Dennis’s War Story: Negotiating between sympathy and empathy
Design researcher Dennis Nordstrom tells a story about his team’s own emotional journey as they find themselves face-to-face with someone else’s distress.
Whenever we conduct design research our aim is to gain empathy for our target audience. Through empathy we enable ourselves to bring together our imagination and creativity as a way to develop a better tomorrow.
This was exactly our goal when our team was designing for people who were chronically ill. We were conducting research in major US cities and we were about to finish up our interviews in Philadelphia. We were preparing ourselves for the next participant and knew from our recruiter that she was a woman in her early sixties living on her own. Everything else about her was for us to find out.
As we walked up to her door we were talking amongst ourselves about how inspiring it had been to actually meet all these participants, and to hear about how they had overcome the major life changes that came with being diagnosed with lifestyle diseases such as diabetes, high blood pressure, heart conditions, or even chronic liver diseases.
We knocked on her door, and heard a voice behind the door invite us in. We walked inside and the first thing we noticed was the smell. It was extremely pungent, to say the least. It was the smell of old urine and vomit mixed with rotten wood and mildew. I saw a figure slowly emerging from the hall. Her arthritis was so awful that she could barely walk. Her dog was walking right next to her cane. It was an older dog, blind in one eye and with several teeth missing. It tried to bark at us, but the poor thing could barely make a sound. Besides the dog, our participant had about nine cats living in her house.
She came over and greeted us, and we introduced ourselves and thanked her for her hospitality.
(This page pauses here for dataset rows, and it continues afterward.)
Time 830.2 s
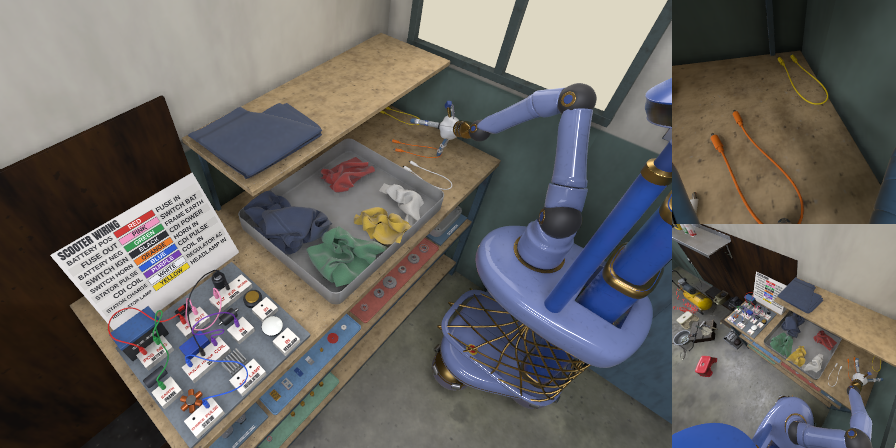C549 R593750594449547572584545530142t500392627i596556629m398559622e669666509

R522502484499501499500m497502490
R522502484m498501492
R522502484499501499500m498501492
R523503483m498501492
She offered us something to drink, but her condition was so bad that she needed help with getting the drinks out of her refrigerator and onto the table.
From the moment we sat down we had cats crawling all over us. They were extremely curious and wanted lots of attention. One cat even laid down flat on my notebook, so that I would pay attention to it. It became clear to us that all manual note taking was out of the question. None of us were able to write anything down.
We all sat there mesmerized as she told us her story. She was currently working as a part-time school teacher. She needed the health insurance and not working was unfortunately not an option for her. Over the last few years she had been diagnosed with arthritis, diabetes, and high blood pressure. Her arthritis had gotten quite severe, and she was often unable to do much around the house.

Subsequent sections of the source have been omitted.